Il a manqué 300 000 voix à Jospin. Son discours de Hong Kong assimilant l’anglais à un esperanto moderne lui en a coûté quelques dizaines de milliers car les esperantistes ont souvent de l’influence. Les petits ruisseaux font les grandes rivières. Alors revenons aux souhaits de J.Jaurès, Léon Blum, et de F. Mitterrand d’avant 81.
Pour plus d’info tapez Google, Les socialistes pour l’esperanto ou http//ps-esperanto.ouvaton.org
Nous nous sommes retrouvés au départ par hasard quelques militants socialistes et esperantistes dans la section Léon Blum de Paris XI, environ mille adhérents.
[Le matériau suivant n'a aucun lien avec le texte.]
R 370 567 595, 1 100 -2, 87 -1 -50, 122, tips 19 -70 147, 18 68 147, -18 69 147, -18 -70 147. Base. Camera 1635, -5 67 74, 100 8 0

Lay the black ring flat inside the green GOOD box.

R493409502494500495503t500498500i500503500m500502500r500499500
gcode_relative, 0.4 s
L’objectif est de sensibiliser les socialistes et la gauche en général au risque du tout anglais en popularisant notamment les conclusions des scientifiques comme le rapport Grin. Il s’agit aussi de maintenir et relever le drapeau de l’internationalisme sur le front linguistique à la suite de Jaurès .L.Blum, F.Mitterrand avant 81, mais aussi la meilleure tradition du SPD, du PSOE, du PSO autrichien etc...
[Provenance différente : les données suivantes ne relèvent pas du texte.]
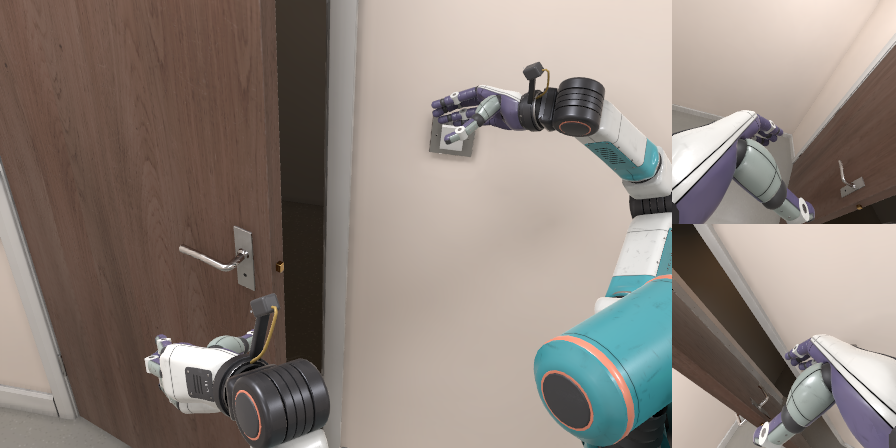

La période actuelle est caractérisée par la révolution de l’information, Internet, la mondialisation économique et financière, le développement accéléré du tout anglais... La réponse à ce dernier ne peut être qu’à dominante politique. La discrimination linguistique au profit du tout anglais est anti-démocratique du fait notamment de la grande difficulté de l’anglais à un haut niveau ; elle aggrave la fracture linguistique, la fracture sociale et à moyen long terme profite à l’extrème droite , ce qui pourrait conduire à l’éclatement de l’Europe.
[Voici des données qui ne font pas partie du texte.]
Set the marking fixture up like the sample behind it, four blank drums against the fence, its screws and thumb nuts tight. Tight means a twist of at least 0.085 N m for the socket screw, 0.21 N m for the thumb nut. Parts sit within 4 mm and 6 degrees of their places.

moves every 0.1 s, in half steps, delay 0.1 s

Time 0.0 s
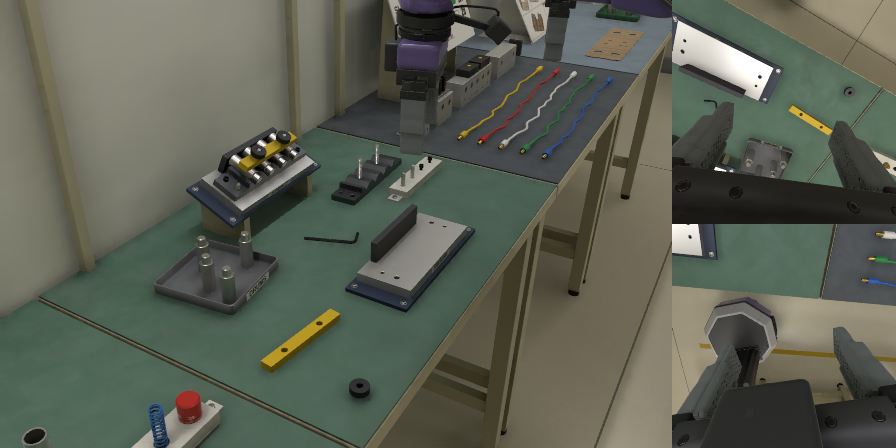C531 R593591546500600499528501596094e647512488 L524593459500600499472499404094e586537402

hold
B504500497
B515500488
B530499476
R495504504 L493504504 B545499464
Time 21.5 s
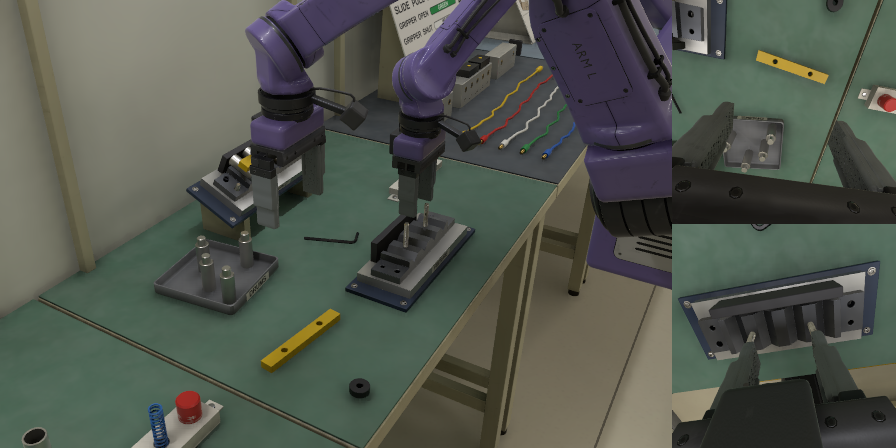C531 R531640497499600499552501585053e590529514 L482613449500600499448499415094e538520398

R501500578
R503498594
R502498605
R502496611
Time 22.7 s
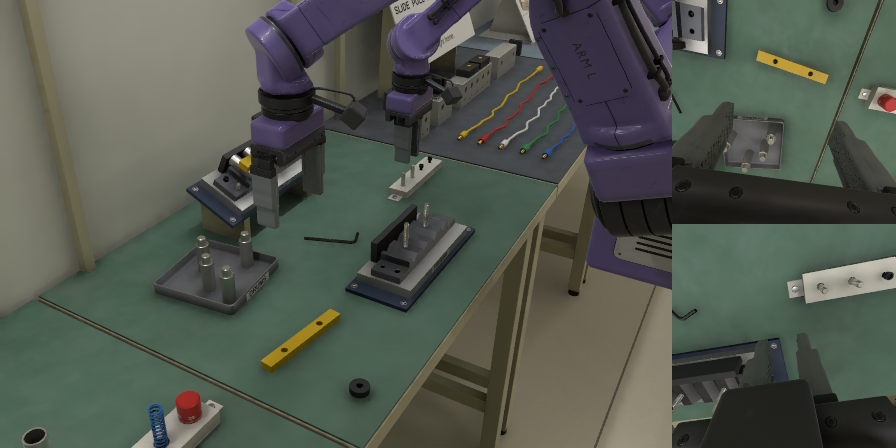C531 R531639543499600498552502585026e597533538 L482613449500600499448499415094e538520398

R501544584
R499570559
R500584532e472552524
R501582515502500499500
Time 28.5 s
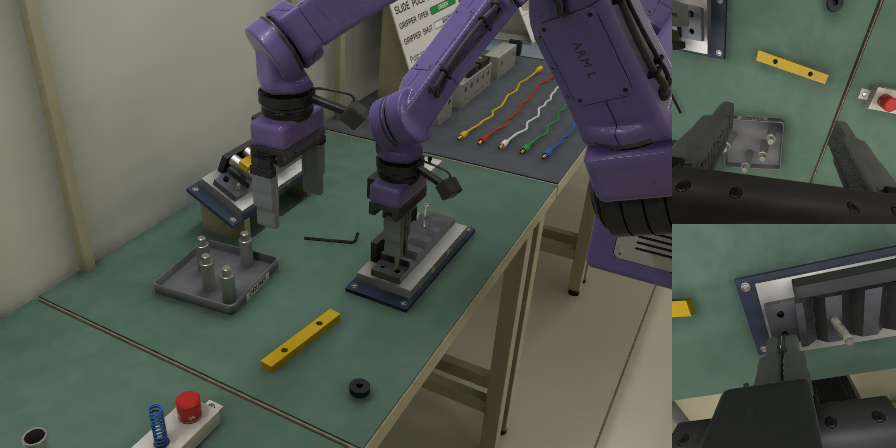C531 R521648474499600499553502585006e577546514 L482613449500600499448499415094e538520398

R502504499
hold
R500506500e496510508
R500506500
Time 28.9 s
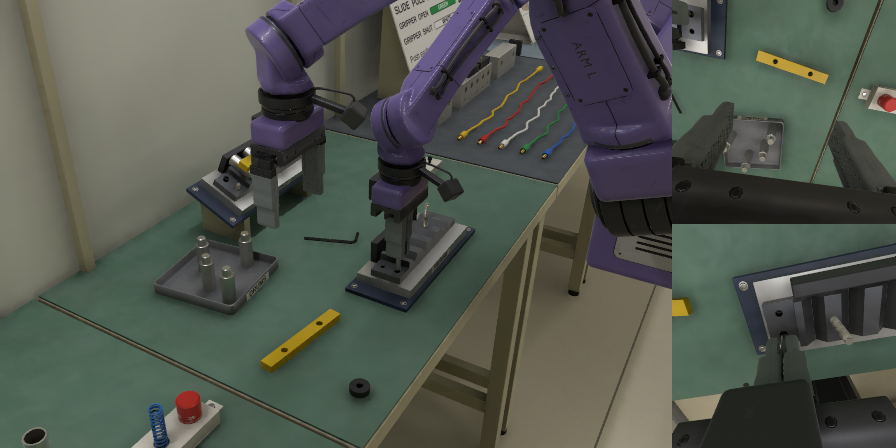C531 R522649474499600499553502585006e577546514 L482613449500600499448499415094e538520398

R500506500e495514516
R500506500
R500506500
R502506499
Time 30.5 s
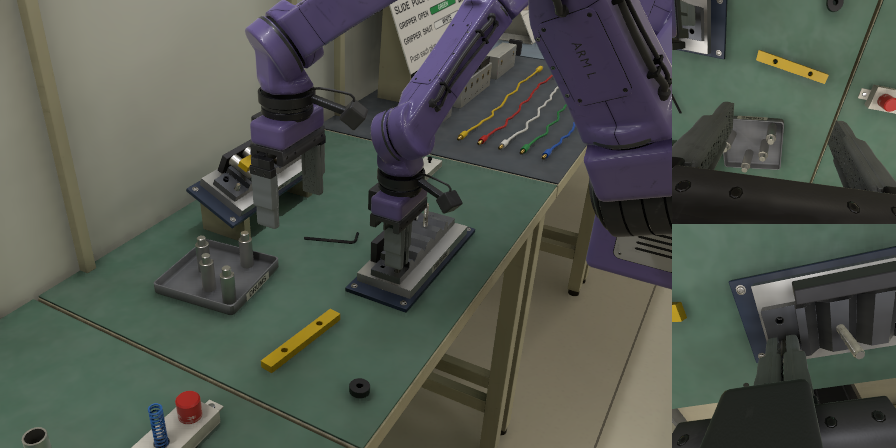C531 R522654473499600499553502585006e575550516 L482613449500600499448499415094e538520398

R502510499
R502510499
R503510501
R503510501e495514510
Il est donc de l’intérêt des travailleurs, citoyens et des socialistes de supprimer la discrimination contre l’esperanto dans l’enseignement en France, en soutenant la reconnaissance de l’esperanto (eo) comme langue facultative au bac ainsi que comme langue propédeutique accélérant l’apprentissage des autres langues dès le primaire. L’instauration de l’eo comme langue auxiliaire pont dans l’U.E. permettrait en quelques années aux simples citoyens de se comprendre sur un pied d’égalité et donc de créer une véritable citoyenneté européenne. La revendication de suppression de la discrimination contre l’eo n’est donc contre personne mais profiterait à tous. Une décision des institutions européennes acceptant l’eo comme langue auxiliaire pont serait un formidable encouragement au développement par l’accès potentiel de tous à une langue internationale. Ghandi a décrit la "torture" que constitue l’apprentissage de l’anglais pour les Indiens. Mais certains préfèrent, le plus souvent par manque d’information, le statu quo et ses conséquences comme les cinq millions d’enfants qui meurent chaque année par manque de soins et malnutrition.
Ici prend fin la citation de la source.